Now let’s cover the critically important topic of how VMs are impacted during Nutanix Controller VM (CVM) maintenance such as AOS upgrades OR during failures such as the CVM crashing or even being accidentally or maliciously turned off.

Let’s quickly cover the basics of how Nutanix ADSF writes and protects data.

Looking an the following diagram we see a three node cluster with a single Virtual Machine. The VM has written some data represented by a,b,c & d & under normal circumstances all writes will have one replica written to the host running the VM (in this case Node 1) and the other replica (or replicas in the case of RF3) distributed throughput the cluster based on disk fitness values. The disk fitness values (or what I call “Intelligent replica placement”) ensure data is placed in the most optimal place the first time.

RF2Overview

If one or more nodes are added to the cluster, the Intelligent replica placement will send proportionally more replicas to those nodes until the cluster is in a balanced state. In the very unlikely even no new writes are occurring, ADSF has a background disk balancing process which will balance the cluster as a low priority.

Now that we know the basics of how Nutanix protects data using multiple replicas (called “Resiliency Factor”) let’s talk about what happens during a Nutanix ADSF storage layer upgrade.

Upgrades are initiated by a one-click process and performed in rolling style one controller VM (CVM) at a time regardless of the configured Resiliency Factor and if Erasure Coding (EC-X) is used or not. The rolling upgrade put simply takes one CVM offline at a time, performs the upgrade, performs and self check and then rejoins the cluster and then repeats the process on the next CVM.

One of the many advantages of Nutanix decoupling the storage from the hypervisor (i.e.: not embedding storage into the kernel) is that upgrades and even storage layer failures do not impact the running Virtual machines.

VMs do not need to be restarted (i.e.: Like a HA event) nor do they need to migrate (e.g.: vMotion) to another node. VMs continue without interruption to storage traffic even when the local controller is offline for any reason.

If the local CVM is down for maintenance or due to failure, the I/O is dynamically re-directed throughout the cluster.

Let’s look at a Read I/O when the CVM local to a VM is offline (for any reason).

The local CVM being offline means the physical drives (NVMe, SSD, HDD etc) are not available meaning the local data (replicas) is unavailable.

All read I/O will be redirected and continue to function as it will now be served by all CVMs in the cluster.

ReadIOServedRemotelyWhenCVMifOffline

This maintenance/failure scenario could be compared to a 3 Tier architecture in that the node running the VM is not currently providing storage and is connecting to the storage over a network.

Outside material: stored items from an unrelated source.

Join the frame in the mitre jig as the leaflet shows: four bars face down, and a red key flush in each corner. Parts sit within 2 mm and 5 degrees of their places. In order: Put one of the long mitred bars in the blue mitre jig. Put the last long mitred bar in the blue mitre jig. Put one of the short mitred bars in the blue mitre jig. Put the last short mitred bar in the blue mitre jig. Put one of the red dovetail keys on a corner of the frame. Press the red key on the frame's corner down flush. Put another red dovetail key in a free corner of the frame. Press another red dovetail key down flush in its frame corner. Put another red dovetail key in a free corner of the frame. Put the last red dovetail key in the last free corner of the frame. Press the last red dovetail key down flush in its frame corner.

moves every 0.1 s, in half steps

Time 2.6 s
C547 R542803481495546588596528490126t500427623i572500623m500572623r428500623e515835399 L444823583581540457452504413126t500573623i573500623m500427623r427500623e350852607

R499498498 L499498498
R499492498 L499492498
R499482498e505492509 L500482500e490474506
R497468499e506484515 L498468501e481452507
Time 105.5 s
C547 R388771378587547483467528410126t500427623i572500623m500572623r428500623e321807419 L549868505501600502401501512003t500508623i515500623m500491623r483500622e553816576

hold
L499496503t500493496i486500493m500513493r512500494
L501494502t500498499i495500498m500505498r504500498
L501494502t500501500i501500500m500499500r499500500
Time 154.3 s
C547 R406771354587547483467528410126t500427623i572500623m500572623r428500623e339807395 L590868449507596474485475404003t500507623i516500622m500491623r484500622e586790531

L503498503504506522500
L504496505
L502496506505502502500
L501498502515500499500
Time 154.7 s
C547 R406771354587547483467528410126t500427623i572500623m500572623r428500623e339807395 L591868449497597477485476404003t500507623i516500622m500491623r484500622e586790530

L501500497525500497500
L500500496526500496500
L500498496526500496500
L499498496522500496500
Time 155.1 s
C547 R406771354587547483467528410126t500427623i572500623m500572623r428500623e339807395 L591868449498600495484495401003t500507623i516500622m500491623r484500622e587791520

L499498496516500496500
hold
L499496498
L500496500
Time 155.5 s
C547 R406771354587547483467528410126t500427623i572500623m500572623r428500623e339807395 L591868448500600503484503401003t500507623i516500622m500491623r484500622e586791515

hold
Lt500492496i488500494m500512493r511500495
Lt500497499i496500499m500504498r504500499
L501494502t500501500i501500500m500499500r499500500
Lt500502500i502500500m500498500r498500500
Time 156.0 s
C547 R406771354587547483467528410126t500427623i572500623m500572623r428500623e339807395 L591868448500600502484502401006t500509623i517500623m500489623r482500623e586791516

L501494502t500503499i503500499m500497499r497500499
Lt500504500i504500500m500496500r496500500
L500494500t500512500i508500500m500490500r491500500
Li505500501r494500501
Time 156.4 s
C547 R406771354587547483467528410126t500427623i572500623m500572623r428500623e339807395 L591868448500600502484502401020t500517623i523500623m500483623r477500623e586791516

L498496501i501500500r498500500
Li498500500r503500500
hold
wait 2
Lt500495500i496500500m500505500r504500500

But as Nutanix is a distributed architecture all nodes within the cluster service the reads meaning in the worst case scenario of a three node cluster, during a failure or maintenance Nutanix has an equivalent architecture to an optimally performing dual controller storage array.

Let’s cover that one more time, in the WORST case scenario where the smallest cluster has suffered a failure (or maintenance) causing the read IO to be served remotely, Nutanix in a degraded state is at worst equivalent to a compute node accessing a dual controller storage array in it’s OPTIMAL state.

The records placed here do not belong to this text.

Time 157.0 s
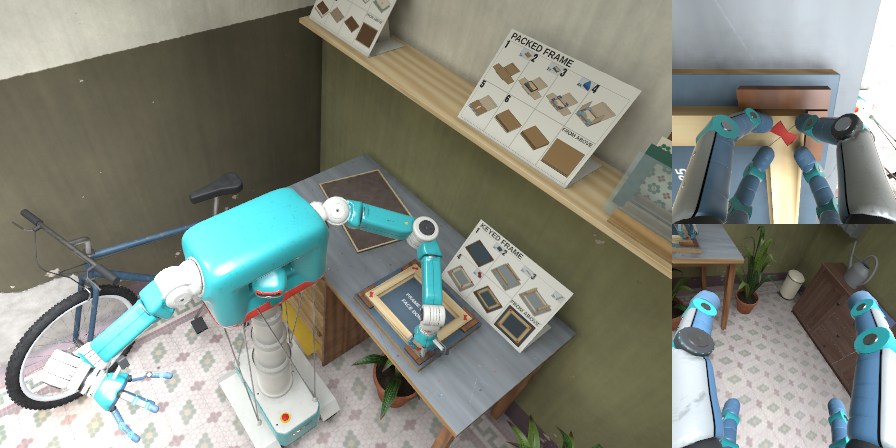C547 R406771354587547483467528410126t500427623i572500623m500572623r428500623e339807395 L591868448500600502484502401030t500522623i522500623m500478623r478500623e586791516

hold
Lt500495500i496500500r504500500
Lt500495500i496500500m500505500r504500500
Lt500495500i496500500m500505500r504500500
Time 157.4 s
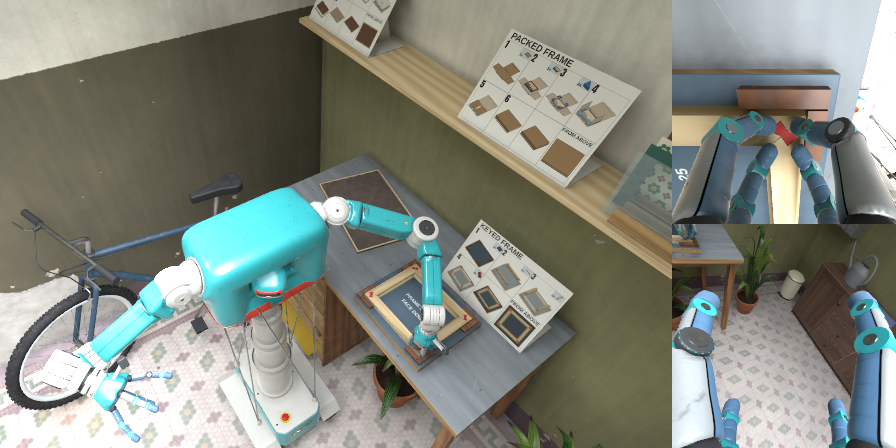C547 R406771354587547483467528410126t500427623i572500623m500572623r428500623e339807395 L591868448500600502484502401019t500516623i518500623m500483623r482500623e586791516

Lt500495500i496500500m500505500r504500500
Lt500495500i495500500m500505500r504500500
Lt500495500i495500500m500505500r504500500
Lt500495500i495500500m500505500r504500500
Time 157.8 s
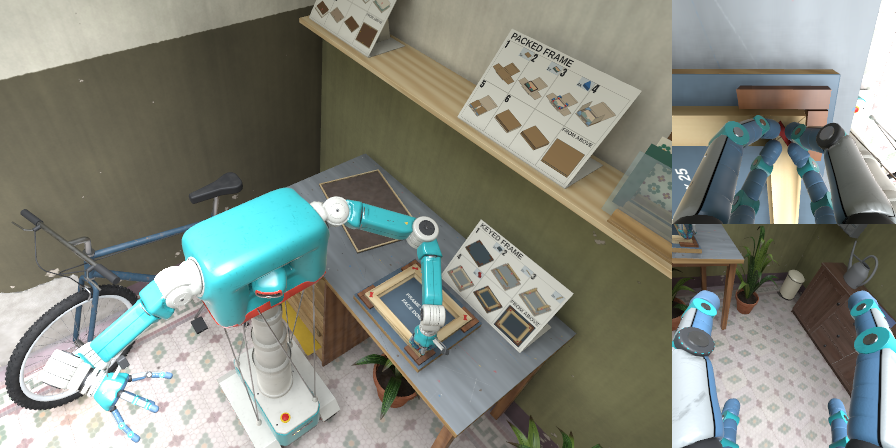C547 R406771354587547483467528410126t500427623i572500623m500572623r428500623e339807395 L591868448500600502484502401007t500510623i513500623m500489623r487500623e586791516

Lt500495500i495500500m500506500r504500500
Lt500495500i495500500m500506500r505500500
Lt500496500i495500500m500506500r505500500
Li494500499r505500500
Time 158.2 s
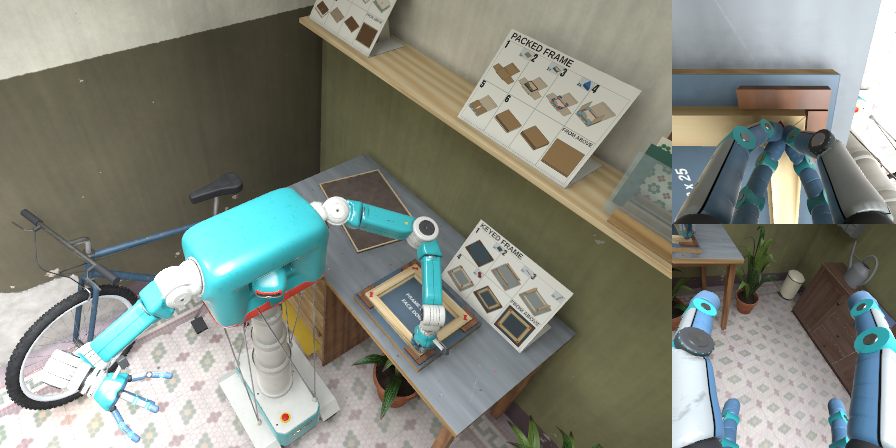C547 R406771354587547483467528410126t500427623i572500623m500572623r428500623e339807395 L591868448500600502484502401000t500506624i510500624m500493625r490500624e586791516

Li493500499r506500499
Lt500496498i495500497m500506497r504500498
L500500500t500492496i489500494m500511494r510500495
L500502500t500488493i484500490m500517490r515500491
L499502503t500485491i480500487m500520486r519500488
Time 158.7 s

If the Nutanix cluster was for example eight nodes and one node was performing maintenance or the CVM was down for any reason, seven nodes would be serving IO to the VMs on that node. This process is actually nothing new and something Nutanix has done for a long time. It’s described in more detail in Acropolis Hypervisor (AHV) I/O Failover & Load Balancing which was published in July 2015.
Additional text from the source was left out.